Я была в приятном шоке. Это одеяние было во много раз лучше того, что ушло на тряпки во время нашего пути с Минхо в орден Змеи. В игре дополнительный наряд тоже был таким? Я не могла вспомнить. Тогда он был для меня незначим. Подарил – и хорошо. Я была одержима сюжетом. Но сейчас эта маленькая внимательность тронула меня до глубины души. Я в очередной раз прониклась чувством трепетной благодарности к Минхо и ещё к этой доброй женщине, которая, наверняка, провела ни один день, вышивая такой наряд.
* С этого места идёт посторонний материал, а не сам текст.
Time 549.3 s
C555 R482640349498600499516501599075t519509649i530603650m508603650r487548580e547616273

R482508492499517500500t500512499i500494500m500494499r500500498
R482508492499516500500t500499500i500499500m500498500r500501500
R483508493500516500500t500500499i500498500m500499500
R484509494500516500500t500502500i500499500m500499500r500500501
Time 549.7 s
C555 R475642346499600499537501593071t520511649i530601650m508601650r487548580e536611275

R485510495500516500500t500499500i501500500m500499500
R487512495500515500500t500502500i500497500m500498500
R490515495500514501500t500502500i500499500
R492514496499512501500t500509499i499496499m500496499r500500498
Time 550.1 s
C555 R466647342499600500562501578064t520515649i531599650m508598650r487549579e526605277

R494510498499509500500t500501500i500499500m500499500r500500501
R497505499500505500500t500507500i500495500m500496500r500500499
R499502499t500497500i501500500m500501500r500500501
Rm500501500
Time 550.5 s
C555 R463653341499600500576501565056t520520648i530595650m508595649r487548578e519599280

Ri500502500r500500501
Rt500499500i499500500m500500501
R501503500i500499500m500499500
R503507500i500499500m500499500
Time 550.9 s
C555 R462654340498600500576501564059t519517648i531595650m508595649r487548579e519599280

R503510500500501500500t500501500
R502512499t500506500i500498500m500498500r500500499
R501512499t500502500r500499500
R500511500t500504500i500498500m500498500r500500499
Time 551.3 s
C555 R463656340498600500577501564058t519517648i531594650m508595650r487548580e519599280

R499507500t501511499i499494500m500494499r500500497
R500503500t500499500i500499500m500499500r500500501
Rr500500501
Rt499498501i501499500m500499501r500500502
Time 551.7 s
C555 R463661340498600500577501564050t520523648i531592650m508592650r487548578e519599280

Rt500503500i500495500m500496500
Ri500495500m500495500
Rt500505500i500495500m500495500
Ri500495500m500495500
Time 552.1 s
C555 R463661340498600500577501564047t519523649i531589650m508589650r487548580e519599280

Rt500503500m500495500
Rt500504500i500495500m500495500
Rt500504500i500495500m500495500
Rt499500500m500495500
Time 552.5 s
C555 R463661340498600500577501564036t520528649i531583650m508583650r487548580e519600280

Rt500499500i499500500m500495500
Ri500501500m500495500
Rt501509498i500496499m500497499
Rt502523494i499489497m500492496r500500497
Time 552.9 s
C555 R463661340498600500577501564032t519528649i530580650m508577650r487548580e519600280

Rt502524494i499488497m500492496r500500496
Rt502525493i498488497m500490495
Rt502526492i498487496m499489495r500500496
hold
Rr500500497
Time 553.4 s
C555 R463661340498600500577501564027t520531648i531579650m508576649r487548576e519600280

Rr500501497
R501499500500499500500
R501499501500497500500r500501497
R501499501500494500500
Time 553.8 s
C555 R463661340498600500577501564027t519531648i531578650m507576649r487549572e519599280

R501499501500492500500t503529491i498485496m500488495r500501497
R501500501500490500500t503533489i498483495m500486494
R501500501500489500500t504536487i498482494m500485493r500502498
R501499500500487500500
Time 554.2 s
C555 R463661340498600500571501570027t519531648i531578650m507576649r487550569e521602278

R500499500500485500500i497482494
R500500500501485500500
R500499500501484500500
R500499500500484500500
Не знаю, что ей наговорили Минхо и Суюн, вряд ли они предполагали, что она сделает нечто такое сногсшибательное. Я низко поклонилась. Мне было жаль идти в этом ханбоке через лес, но госпожа Минён заверила, что он из хорошего материала, который просто так не порвётся и не запачкается, и что самое приятное сердцу – это видеть, как твой труд пригождается человеку. Я не посмела снять ханбок и пошла прямо в нём собирать с Хани полынь. Это была такая трава с узкими листочками и жёлтыми бусинками-цветочками. Буду теперь знать! Хани радовалась каждому красивому цветку. Она разбиралась в травах гораздо лучше меня.
– Этот можно заваривать для спокойствия. А этот лечит от мигрени. А этот бесполезный сорняк, но такой красивый!
Она насобирала каждой из нас по букетику, да так, что даже волосы украсили цветками. В конце концов, на праздник можно. Мы вернулись в деревню ближе к вечеру, хотя солнце ещё не садилось. Тут в самом деле у мужчин было своё веселье. Сейчас на улицах было оживлённо. Мужчины о чём-то спорили, смеялись. В общем, были навеселе, и поди разбери, из-за алкоголя или просто от праздника. Из разговоров я уловила, что многие из них сегодня мерились силами. Кто-то состязался в остроумии и стихосложении. Мы встретили Минхёка, получившего в качестве приза быка. Вау! Куда он его теперь денет?
– Не знаю. Минхо забрать не захотел. Куда мне эту животину пристроить? – пожаловался парень. – Может, Бо Нгаи заберёт? Хотя ему некогда. О! Отведу пока к госпоже Минён, а потом придумаю. А вы как?
Поговорив с Минхёком, который дальше собирался продолжить гуляния, Хани увязалась за ним на некий обряд, чтобы «брать в жёны дерево» (вроде как это на символическом уровне, чтобы осенью оно принесло много плодов), а я пошла к Бо Нгаи, захватив парочку оставшихся у Хани тех самых зелёных суричхитток (вкусно же было!). С меня на сегодня было достаточно. Тем более, что живот как-то тянуло. Но стоило мне зайти за ограду, как на краю дома я заметила Минхо. Что он тут делает? Увидев меня издали, сульса поднялся с кидан и пошёл мне навстречу. Мы не виделись несколько дней, и я считала, он злится на меня, оттого было неловко.
– Сегодня ты выглядишь лучше.
Хах, нет, ну надо же ему бесить меня с первых слов! Сегодня? Ты ж в последний раз меня несколько дней назад видел! И что значит «лучше»? Я не выглядела плохо никогда! А сегодня я вообще в великолепном ханбоке, сшитом госпожой Минён!
– Ты должен был сказать, что сегодня я выгляжу очень хорошо.